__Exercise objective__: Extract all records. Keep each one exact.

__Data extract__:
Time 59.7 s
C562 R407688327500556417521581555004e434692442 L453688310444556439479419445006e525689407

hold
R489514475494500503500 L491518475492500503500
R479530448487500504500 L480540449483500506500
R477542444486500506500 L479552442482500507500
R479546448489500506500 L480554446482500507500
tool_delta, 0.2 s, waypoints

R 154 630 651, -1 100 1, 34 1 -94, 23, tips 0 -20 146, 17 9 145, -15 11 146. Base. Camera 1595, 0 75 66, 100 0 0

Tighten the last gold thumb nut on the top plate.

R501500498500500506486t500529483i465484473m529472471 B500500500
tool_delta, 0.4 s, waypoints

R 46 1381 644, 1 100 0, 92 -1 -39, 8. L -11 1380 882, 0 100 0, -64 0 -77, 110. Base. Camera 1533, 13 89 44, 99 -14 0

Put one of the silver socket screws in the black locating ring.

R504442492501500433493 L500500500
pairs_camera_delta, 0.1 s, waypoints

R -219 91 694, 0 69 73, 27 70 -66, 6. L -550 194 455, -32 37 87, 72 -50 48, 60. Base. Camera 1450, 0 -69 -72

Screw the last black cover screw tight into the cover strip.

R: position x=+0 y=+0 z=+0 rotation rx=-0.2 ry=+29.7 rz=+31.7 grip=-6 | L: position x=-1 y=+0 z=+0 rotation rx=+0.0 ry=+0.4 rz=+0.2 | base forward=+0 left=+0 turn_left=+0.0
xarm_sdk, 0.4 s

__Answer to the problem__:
Time 59.7 s
C562 R407688327500556417521581555004e434692442 L453688310444556439479419445006e525689407

hold
R489514475494500503500 L491518475492500503500
R479530448487500504500 L480540449483500506500
R477542444486500506500 L479552442482500507500
R479546448489500506500 L480554446482500507500
tool_delta, 0.2 s, waypoints

R 154 630 651, -1 100 1, 34 1 -94, 23, tips 0 -20 146, 17 9 145, -15 11 146. Base. Camera 1595, 0 75 66, 100 0 0

Tighten the last gold thumb nut on the top plate.

R501500498500500506486t500529483i465484473m529472471 B500500500
tool_delta, 0.4 s, waypoints

R 46 1381 644, 1 100 0, 92 -1 -39, 8. L -11 1380 882, 0 100 0, -64 0 -77, 110. Base. Camera 1533, 13 89 44, 99 -14 0

Put one of the silver socket screws in the black locating ring.

R504442492501500433493 L500500500
pairs_camera_delta, 0.1 s, waypoints

R -219 91 694, 0 69 73, 27 70 -66, 6. L -550 194 455, -32 37 87, 72 -50 48, 60. Base. Camera 1450, 0 -69 -72

Screw the last black cover screw tight into the cover strip.

R: position x=+0 y=+0 z=+0 rotation rx=-0.2 ry=+29.7 rz=+31.7 grip=-6 | L: position x=-1 y=+0 z=+0 rotation rx=+0.0 ry=+0.4 rz=+0.2 | base forward=+0 left=+0 turn_left=+0.0
xarm_sdk, 0.4 s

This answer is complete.